Twenty to 30 cc of 0.375% to 0.5% bupivacaine or ropivacaine with epinephrine is injected in divided doses. Use of higher concentrations of local anesthetic may decrease the latency of onset of anesthesia and motor block8. A large mass and volume of long-acting agent is chosen to obtain the maximum duration of analgesia. The mean duration of analgesia following 20 cc of 0.5% bupivacaine is 14 hours but can range up to 24 hours. Alkalinization of bupivacaine reduces the time to onset and prolongs the duration of useful analgesia9. The transition from the sciatic block to parenteral opioid analgesics when the block dissipates should be anticipated.

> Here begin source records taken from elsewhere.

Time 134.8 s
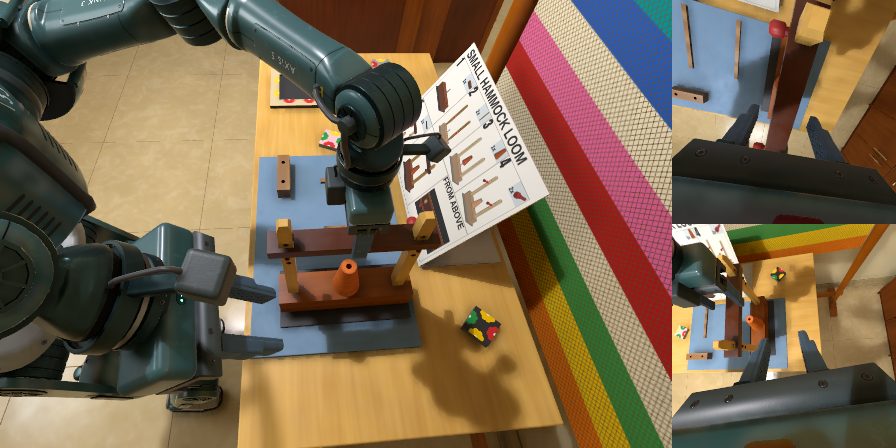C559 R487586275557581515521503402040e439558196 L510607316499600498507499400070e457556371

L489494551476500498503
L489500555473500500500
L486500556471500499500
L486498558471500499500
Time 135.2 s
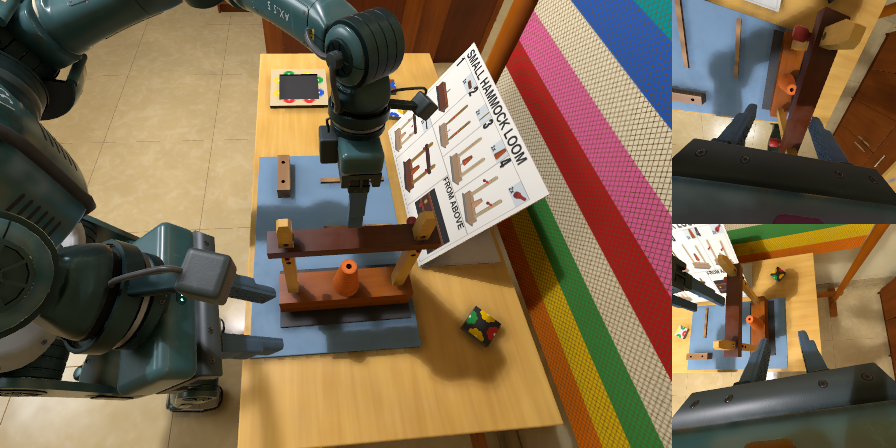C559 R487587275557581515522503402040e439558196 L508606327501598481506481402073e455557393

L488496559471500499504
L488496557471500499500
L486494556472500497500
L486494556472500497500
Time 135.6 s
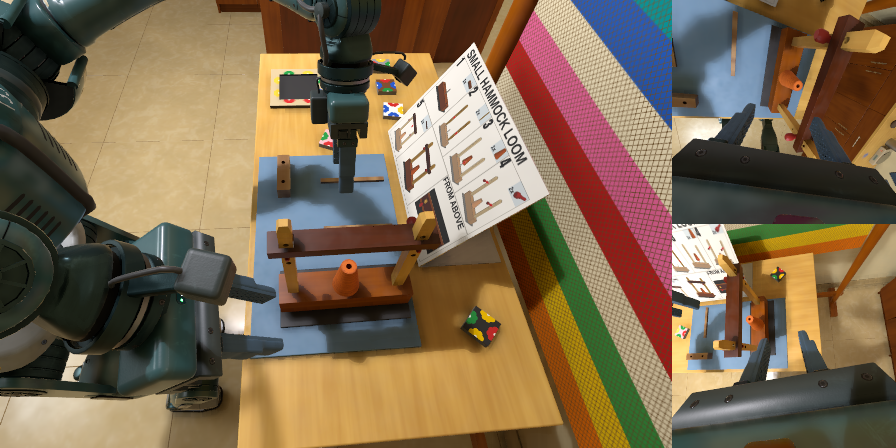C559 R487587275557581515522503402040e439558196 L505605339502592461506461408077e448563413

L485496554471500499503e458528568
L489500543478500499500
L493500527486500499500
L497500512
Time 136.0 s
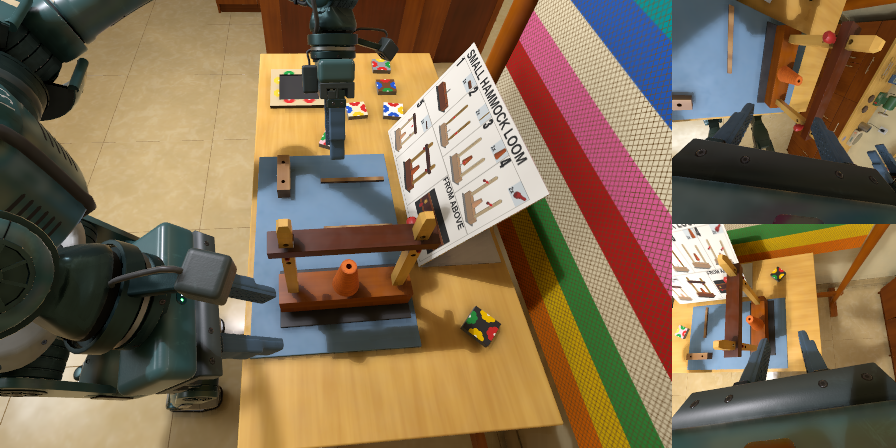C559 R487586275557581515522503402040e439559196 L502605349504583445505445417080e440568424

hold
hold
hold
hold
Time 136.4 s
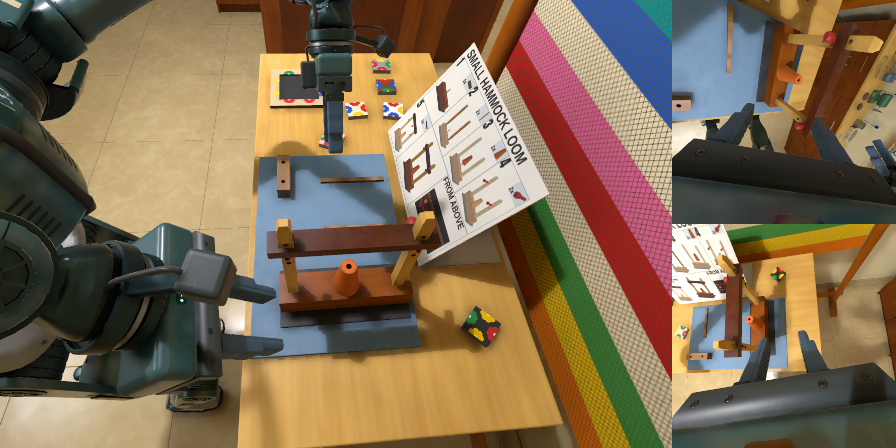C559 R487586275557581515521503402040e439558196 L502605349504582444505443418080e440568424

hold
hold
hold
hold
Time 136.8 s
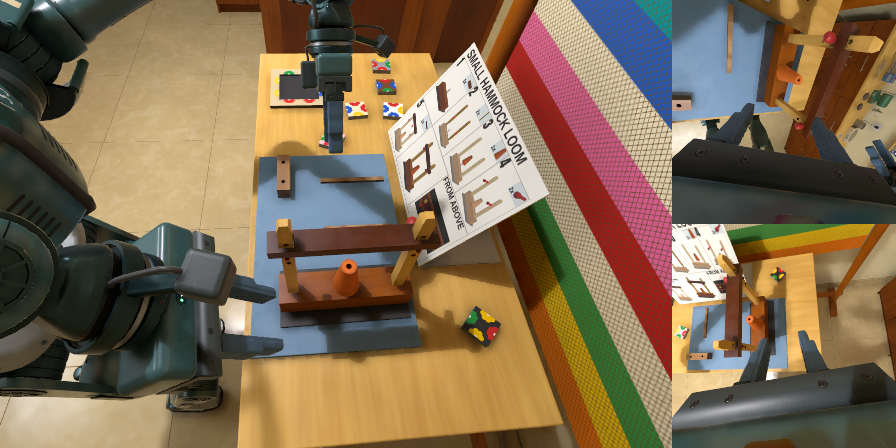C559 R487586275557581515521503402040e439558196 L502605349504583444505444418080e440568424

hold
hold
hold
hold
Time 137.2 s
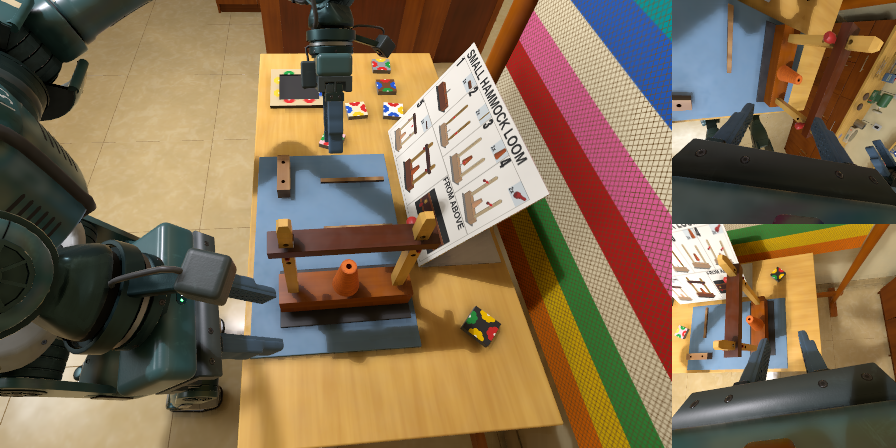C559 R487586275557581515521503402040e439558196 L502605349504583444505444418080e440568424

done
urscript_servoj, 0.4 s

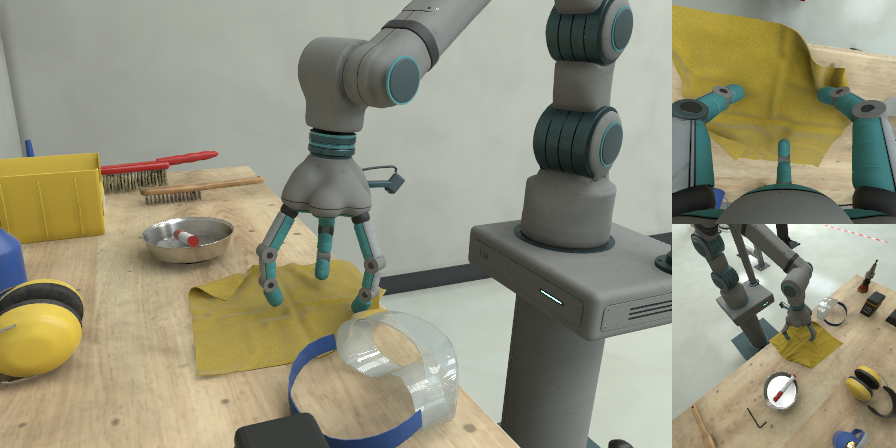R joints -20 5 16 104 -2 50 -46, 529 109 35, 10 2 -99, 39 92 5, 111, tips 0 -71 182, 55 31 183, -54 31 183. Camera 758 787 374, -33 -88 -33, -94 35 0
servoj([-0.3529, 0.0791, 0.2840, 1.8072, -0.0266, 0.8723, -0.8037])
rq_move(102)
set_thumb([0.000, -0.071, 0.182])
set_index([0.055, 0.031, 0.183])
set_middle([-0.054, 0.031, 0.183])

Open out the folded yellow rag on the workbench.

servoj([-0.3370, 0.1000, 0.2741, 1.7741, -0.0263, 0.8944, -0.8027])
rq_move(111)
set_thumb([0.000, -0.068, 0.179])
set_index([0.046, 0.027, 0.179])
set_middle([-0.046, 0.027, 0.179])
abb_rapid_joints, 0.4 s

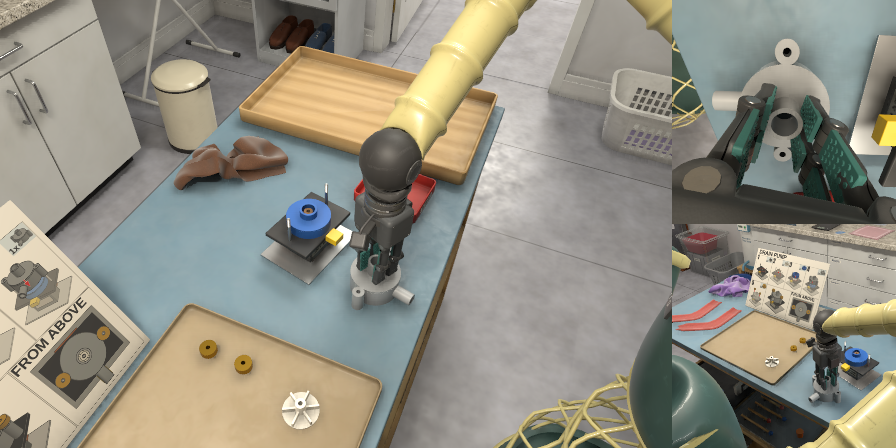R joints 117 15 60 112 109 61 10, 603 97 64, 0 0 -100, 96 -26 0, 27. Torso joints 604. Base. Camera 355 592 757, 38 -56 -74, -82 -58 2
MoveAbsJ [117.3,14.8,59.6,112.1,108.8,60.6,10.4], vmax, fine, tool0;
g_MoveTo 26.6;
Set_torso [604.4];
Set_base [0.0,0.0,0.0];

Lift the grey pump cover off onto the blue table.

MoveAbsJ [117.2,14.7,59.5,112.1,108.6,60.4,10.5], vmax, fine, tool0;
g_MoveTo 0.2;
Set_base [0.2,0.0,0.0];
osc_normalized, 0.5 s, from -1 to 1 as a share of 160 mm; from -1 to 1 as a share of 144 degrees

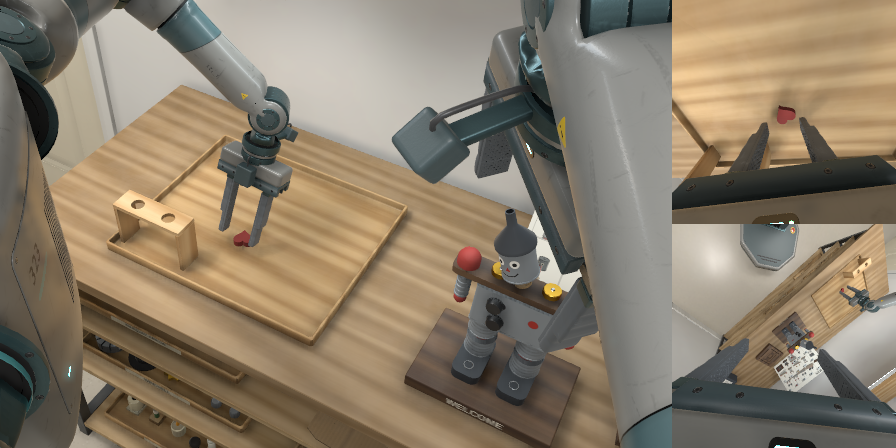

When surgical anesthesia rather than postoperative analgesia is the goal shorter-acting local anesthetics can be used. Lidocaine with epinephrine has been used successfully for outpatient procedures with reasonable recovery times to ambulation and discharge10.

Complications

As in other peripheral nerve blocks, local anesthetic toxicity from intravascular injection is a risk but is minimized by the use of epinephrine test doses and incremental injections. It should be kept in mind that epinephrine test doses are less sensitive in patients under general anesthesia. Nerve injury from intraneural injection is avoided by use of a nerve stimulator and avoidance of paresthesias in the awake patient, and with careful attention paid to stimulation intensity. Strong motor evoked responses to low stimulation currents (<4 mA) may indicate intraneural placement. Local anesthetic should flow easily into the perineural space on injection: resistance suggests intraneural needle placement. Tactile feedback may be improved through the use of smaller (10 cc or less) syringes rather than larger (20 cc) syringes. Neural ischemia should be considered in patients with severe peripheral vascular disease who present with nerve injury following sciatic block 11.